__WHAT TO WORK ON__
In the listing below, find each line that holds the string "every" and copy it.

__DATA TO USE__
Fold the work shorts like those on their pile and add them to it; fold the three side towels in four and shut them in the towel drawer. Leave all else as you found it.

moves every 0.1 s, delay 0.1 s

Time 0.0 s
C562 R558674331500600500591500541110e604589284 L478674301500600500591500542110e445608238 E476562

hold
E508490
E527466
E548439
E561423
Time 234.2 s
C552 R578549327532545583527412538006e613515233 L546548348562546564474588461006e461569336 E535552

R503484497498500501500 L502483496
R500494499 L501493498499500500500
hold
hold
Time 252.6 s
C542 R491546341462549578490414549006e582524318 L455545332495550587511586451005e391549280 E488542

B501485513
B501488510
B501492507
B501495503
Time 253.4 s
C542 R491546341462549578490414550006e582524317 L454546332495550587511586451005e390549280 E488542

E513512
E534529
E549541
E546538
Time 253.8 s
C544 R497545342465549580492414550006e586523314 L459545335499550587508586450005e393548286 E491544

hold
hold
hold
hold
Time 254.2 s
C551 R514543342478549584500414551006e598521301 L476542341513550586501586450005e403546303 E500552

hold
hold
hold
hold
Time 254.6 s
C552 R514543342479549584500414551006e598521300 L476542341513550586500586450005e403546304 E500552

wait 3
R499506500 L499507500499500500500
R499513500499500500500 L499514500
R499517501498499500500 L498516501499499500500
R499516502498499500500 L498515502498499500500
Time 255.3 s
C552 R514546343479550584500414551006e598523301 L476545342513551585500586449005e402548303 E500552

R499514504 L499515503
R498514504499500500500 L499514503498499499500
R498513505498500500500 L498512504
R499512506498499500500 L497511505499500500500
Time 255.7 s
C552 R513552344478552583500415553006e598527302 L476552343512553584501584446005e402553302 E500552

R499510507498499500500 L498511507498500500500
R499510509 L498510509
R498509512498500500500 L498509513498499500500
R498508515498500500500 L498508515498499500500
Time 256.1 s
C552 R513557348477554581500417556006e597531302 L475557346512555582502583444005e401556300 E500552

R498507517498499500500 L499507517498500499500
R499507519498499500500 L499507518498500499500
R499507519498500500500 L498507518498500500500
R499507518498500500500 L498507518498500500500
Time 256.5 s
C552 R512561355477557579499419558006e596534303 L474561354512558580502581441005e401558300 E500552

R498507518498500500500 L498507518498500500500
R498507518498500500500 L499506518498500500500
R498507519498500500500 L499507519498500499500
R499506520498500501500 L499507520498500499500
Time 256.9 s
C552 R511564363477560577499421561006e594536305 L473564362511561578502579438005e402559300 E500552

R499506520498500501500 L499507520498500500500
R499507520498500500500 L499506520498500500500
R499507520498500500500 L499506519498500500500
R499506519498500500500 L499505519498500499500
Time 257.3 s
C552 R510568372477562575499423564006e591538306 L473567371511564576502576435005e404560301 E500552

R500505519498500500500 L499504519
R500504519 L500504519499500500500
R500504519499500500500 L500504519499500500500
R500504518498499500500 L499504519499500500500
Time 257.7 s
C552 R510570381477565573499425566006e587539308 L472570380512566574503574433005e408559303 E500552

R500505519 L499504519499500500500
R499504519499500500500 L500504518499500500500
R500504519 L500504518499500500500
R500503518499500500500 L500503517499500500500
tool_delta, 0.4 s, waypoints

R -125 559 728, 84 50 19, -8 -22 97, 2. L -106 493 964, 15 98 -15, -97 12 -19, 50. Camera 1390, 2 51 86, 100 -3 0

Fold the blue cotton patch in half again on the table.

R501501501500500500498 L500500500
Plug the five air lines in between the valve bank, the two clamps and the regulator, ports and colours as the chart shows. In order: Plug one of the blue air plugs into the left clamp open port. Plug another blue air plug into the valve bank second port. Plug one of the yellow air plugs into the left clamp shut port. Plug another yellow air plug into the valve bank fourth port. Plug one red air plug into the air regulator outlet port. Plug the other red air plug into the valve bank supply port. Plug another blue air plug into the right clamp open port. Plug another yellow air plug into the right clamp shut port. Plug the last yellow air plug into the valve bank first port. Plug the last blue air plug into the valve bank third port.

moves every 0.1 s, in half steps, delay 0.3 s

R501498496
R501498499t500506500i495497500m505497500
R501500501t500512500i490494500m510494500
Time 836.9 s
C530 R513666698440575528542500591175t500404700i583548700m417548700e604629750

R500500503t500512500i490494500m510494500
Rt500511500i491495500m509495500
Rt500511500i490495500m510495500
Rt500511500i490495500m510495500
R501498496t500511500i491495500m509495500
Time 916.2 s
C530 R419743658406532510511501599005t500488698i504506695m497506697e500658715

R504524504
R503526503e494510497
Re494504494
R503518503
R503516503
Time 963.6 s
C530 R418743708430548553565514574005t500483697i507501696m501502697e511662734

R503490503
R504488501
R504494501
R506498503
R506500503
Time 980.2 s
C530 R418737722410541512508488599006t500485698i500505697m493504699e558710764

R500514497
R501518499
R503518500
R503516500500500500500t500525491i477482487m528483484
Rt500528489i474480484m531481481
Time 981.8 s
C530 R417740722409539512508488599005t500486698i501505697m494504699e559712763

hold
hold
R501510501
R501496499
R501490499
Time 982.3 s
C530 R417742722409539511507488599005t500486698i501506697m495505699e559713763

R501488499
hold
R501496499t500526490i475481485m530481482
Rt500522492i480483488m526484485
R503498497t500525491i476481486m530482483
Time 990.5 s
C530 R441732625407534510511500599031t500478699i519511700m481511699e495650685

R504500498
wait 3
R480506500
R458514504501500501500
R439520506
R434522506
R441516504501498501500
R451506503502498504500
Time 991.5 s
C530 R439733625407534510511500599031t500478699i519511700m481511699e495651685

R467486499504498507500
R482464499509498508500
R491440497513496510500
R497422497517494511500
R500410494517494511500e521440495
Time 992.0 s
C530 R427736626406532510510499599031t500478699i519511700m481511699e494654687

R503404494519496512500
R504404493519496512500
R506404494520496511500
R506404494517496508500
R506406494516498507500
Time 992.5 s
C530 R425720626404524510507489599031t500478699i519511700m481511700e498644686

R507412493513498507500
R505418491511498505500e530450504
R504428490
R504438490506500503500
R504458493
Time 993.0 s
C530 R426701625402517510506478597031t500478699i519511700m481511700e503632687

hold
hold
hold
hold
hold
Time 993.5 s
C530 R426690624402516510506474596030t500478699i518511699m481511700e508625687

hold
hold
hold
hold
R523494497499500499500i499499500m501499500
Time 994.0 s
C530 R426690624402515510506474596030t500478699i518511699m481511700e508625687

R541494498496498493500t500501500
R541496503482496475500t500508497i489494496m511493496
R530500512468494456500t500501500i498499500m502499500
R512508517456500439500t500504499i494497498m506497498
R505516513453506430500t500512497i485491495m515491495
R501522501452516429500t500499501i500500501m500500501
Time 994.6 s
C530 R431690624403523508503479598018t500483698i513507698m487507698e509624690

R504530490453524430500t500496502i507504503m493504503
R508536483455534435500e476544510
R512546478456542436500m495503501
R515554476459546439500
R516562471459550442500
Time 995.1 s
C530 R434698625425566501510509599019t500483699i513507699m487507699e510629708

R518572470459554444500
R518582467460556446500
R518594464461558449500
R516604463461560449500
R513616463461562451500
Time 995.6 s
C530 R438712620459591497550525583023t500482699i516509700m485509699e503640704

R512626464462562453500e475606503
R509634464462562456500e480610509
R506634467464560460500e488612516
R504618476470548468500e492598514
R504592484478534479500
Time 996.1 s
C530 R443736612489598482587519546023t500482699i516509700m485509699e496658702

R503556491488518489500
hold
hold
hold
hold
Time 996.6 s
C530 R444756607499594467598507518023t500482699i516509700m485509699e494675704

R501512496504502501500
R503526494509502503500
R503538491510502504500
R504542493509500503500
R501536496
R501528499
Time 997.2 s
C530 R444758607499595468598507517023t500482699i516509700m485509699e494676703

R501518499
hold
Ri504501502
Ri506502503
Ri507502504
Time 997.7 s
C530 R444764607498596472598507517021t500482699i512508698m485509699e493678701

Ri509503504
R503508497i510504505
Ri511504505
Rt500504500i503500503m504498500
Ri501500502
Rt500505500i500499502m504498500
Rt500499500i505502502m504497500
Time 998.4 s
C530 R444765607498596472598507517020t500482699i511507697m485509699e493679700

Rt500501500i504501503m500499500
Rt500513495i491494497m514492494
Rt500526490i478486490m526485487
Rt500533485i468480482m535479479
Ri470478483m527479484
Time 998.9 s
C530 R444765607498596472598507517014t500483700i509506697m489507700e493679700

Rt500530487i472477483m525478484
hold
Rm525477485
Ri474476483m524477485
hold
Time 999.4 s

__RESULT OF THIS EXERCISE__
moves every 0.1 s, delay 0.1 s
moves every 0.1 s, in half steps, delay 0.3 s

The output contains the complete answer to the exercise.